= Open House (1964 TV series) =

1964 British television series

Open House is a 1964 BBC2 TV series presented by Gay Byrne, Peter Haigh and Robert Robinson.

The last episode aired 5 December 1964. The programme's ending allowed BBC2 to start at a sooner time and end at a subsequent time during evening hours.

==Reception==
In a negative review, Bill Edmund wrote in The Stage and Television Today, "The interviews with the celebrities would be much better if they weren't thanked quite so gushingly for condescending to come. ... Unless I lost count, there were fifteen different items in the programme last Saturday. ...To watch from beginning to end is too much. But how do you know when to switch on for the items you fancy? You can't. You don't." In a mixed review, Otta of Variety stated, "Producers T. Leslie Jackson and Stewart Morris gave a slick and fast-moving format to the melange, and the chief fault was the general flabbiness of Tony Marriott's script, especially in the linking. The interviews, too, seemed a decade out of date. Columnist Lord Arran came over best in this branch of the program, for he makes a living at being outrageous. Tony Osborne's smooth orchestra gave fine backing throughout, though Osborne should give up winking at the camera."

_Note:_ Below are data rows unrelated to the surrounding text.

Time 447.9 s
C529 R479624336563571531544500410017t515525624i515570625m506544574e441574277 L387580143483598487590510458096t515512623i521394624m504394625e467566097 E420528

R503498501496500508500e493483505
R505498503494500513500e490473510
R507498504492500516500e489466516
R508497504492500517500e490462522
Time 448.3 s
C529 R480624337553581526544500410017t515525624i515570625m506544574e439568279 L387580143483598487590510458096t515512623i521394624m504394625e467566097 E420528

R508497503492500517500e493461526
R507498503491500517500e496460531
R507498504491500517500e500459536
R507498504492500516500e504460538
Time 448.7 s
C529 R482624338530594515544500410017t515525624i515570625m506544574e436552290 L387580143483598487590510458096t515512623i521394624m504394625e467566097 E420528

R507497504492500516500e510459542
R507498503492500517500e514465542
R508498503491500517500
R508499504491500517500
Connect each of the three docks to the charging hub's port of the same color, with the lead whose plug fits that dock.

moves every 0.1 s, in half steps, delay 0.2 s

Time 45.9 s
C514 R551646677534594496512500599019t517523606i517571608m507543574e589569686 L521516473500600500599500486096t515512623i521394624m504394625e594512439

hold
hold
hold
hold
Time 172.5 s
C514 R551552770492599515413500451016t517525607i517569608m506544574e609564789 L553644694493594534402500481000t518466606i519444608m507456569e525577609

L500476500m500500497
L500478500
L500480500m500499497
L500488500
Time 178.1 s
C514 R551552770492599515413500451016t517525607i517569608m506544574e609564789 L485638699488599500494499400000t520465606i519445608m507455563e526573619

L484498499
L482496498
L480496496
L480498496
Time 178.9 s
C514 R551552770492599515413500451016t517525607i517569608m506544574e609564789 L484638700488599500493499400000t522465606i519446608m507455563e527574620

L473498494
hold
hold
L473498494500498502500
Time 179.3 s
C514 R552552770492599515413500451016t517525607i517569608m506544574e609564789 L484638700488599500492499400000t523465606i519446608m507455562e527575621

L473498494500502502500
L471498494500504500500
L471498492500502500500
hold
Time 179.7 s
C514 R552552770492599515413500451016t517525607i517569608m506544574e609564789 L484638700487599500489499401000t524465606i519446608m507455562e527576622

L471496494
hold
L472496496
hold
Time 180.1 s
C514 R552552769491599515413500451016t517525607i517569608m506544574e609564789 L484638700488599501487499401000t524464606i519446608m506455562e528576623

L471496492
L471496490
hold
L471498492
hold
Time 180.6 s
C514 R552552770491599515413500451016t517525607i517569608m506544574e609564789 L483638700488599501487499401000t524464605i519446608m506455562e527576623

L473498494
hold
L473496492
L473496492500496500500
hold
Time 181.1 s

In a mixed review of the first episode, The Stage and Television Todays Marjorie Norris found the show to have numerous "bad habits". She wrote, "Gay Byrne, who I have not seen before, has a pleasant, relaxed charm. But what a struggle the poor man had to inject a little yeast into the soggy dough. The idea of a programme you can pick up and drop whenever you like is a good one—even if it is a dead pinch from radio's Roundabout." Norris continued, "All the same, the musical numbers were the best features of this programme except when the sets cut performers' heads off. For my money, the star of the show was Joe Brown. This young performer has come on apace in the last year but he must learn not to giggle at his own remarks."

The Guardians Mary Crozier negatively reviewed the show, writing, "The slow, relentless pottering, the bad jokes, the schoolboy howlers, the silly drawings to illustrate news items, the ineffably coy and cosy air of the whole thing was unbelievable. There did seem, however, to be one useful and interesting idea, that of showing places like the Tower of London and Greenwich with the Cutty Sark." Nicholas Barrett of Birmingham Post called the series "two hours of ingratiating light entertainment", stating, "Open House seems to have catered for people who have nothing better to do than watch the box. Its all-grinning, all-jesting presentation from the inevitable black Vynide swivel chair can have done little more than mildly tickle the passing fancy of the sort of audience whose sensibilities have already been dulled by the ad-men."